The original 1961 recording was produced by Orrin Keepnews and engineered by David Jones of Riverside Records. This 2002 analog-to-digital re-mastering, utilizing the 20-bit K2 Super Coding System, was accomplished by Tamaki Beck of FLAIR (JVC Aoyama Studios, Tokyo) with tape research by Stuart Kremsky, CD assembly by Joe Tarantino, production coordination by Bill Belmont, and design by Yoko Nakamura (program booklet, verso title page). Musical selections are arranged in chronological order of their performance.

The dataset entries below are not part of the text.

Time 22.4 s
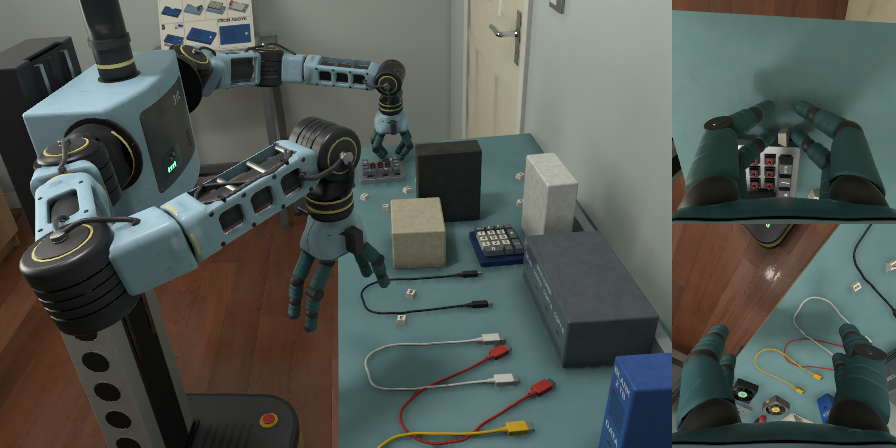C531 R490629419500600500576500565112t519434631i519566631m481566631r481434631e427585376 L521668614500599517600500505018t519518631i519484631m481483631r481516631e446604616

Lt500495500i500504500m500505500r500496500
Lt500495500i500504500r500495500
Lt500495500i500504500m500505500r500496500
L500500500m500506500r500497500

Listeners familiar with every audible nook and cranny of the original Bill Evans Riverside LPs Sunday at the Village Vanguard and Waltz For Debby, which recordings comprised most of the music made that magical Sunday in New York in early summer 1961, were amazed later in the 1970s with the re-issue of these recordings along with previously un-released takes. In the late 1980s and throughout the 1990s, with the advent of the CD, increased sonority and clarity were noticeable. The present compilation continues in this tradition, revealing to the listener the following new information about this seminal recording:
* For the first time we hear an introduction (presumably by producer Orrin Keepnews) of the musicians and the announcement that all is being recorded.
* For the first time, we hear the first take of LaFaro's 'Gloria's Step', the first selection of the first afternoon set, previously un-issued because of the electrical power failure glitch which precluded it from erstwhile releases.
* At the end of the first set we are privileged to listen to Evans' announcement of an intermission followed by discussion of the power failure.
* At the beginning of the second evening set, we hear the musicians discuss the music they are about to perform.
* In addition to the subtlety of Motian's brushwork and LaFaro's strings clacking at times on his instrument's fingerboard, advances in recording technology also amplify the ambient background chatter of the Village Vanguard's loquacious customers and the clinking of glassware reminding us this was but another work day for the Bill Evans Trio.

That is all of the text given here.